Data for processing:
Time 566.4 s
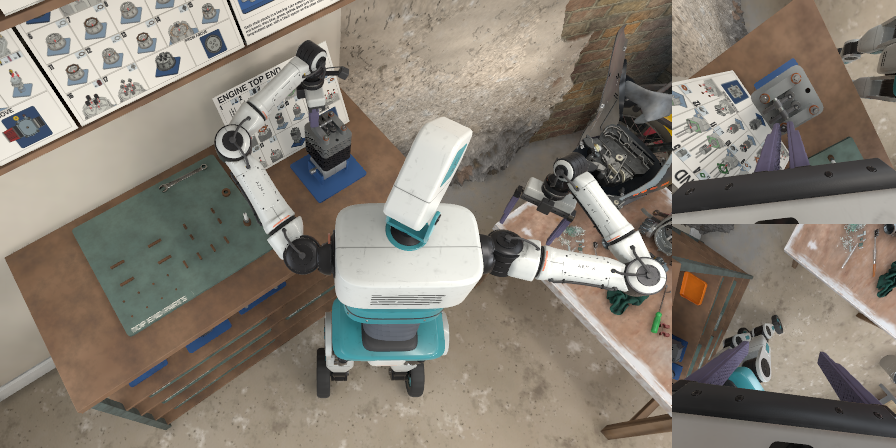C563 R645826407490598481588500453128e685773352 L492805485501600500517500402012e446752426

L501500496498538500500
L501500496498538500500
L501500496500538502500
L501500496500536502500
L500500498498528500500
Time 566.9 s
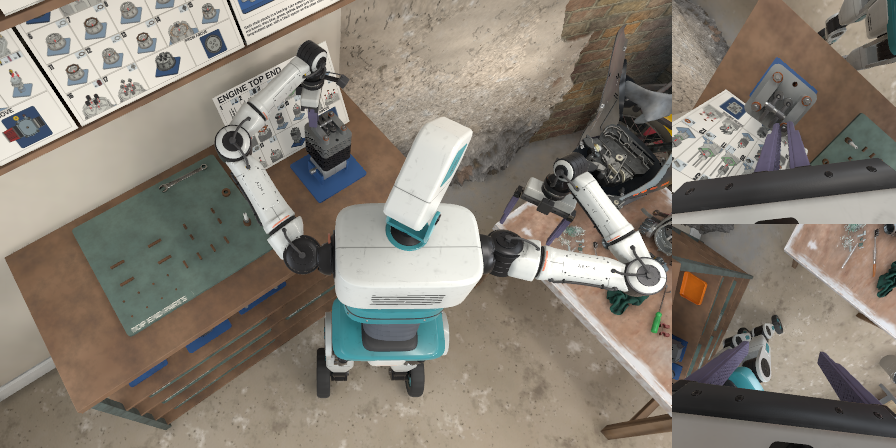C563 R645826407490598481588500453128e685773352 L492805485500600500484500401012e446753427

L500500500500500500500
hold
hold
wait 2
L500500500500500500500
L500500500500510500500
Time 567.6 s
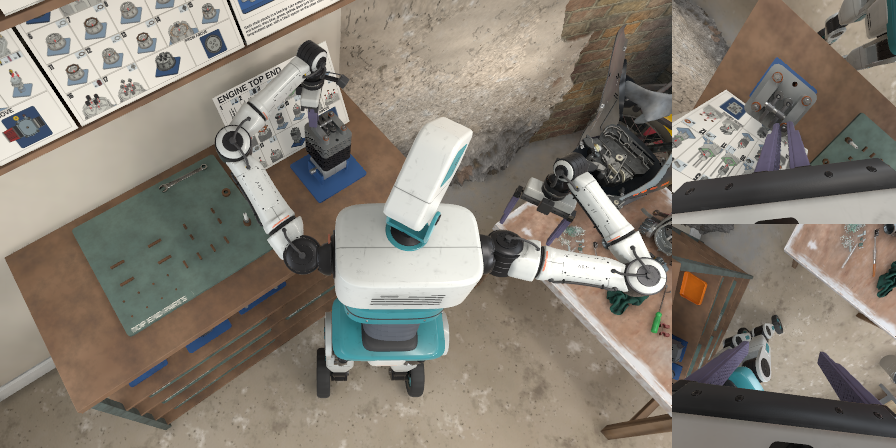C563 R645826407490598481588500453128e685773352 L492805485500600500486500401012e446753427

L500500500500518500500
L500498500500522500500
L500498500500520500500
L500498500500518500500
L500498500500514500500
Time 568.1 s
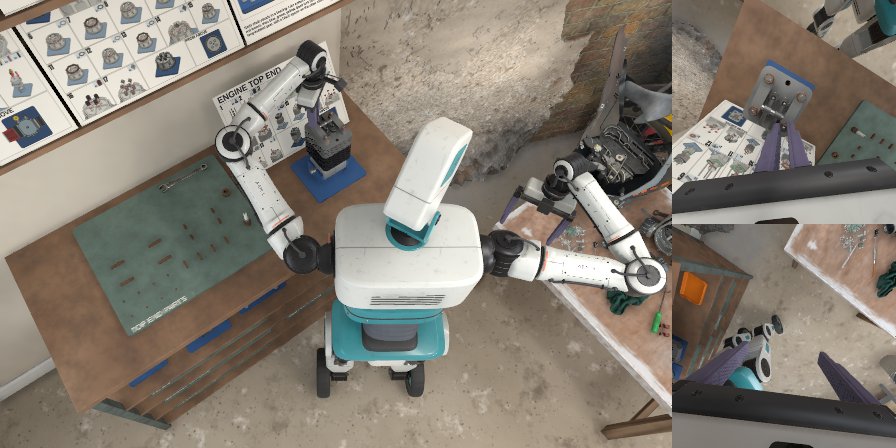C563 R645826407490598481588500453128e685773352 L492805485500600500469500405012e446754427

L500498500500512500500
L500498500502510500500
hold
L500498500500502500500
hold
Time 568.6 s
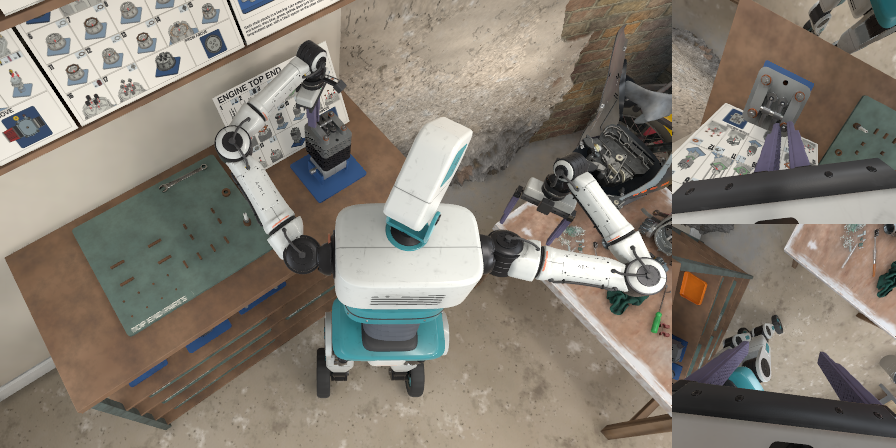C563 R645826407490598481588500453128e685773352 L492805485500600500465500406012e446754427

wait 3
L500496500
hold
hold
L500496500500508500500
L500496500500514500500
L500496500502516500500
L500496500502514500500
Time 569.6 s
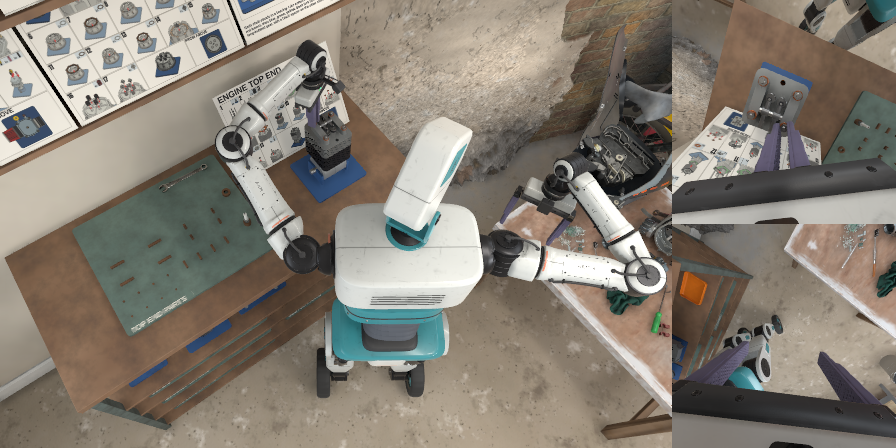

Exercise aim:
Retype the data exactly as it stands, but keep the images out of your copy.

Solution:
Time 566.4 s
C563 R645826407490598481588500453128e685773352 L492805485501600500517500402012e446752426

L501500496498538500500
L501500496498538500500
L501500496500538502500
L501500496500536502500
L500500498498528500500
Time 566.9 s
C563 R645826407490598481588500453128e685773352 L492805485500600500484500401012e446753427

L500500500500500500500
hold
hold
wait 2
L500500500500500500500
L500500500500510500500
Time 567.6 s
C563 R645826407490598481588500453128e685773352 L492805485500600500486500401012e446753427

L500500500500518500500
L500498500500522500500
L500498500500520500500
L500498500500518500500
L500498500500514500500
Time 568.1 s
C563 R645826407490598481588500453128e685773352 L492805485500600500469500405012e446754427

L500498500500512500500
L500498500502510500500
hold
L500498500500502500500
hold
Time 568.6 s
C563 R645826407490598481588500453128e685773352 L492805485500600500465500406012e446754427

wait 3
L500496500
hold
hold
L500496500500508500500
L500496500500514500500
L500496500502516500500
L500496500502514500500
Time 569.6 s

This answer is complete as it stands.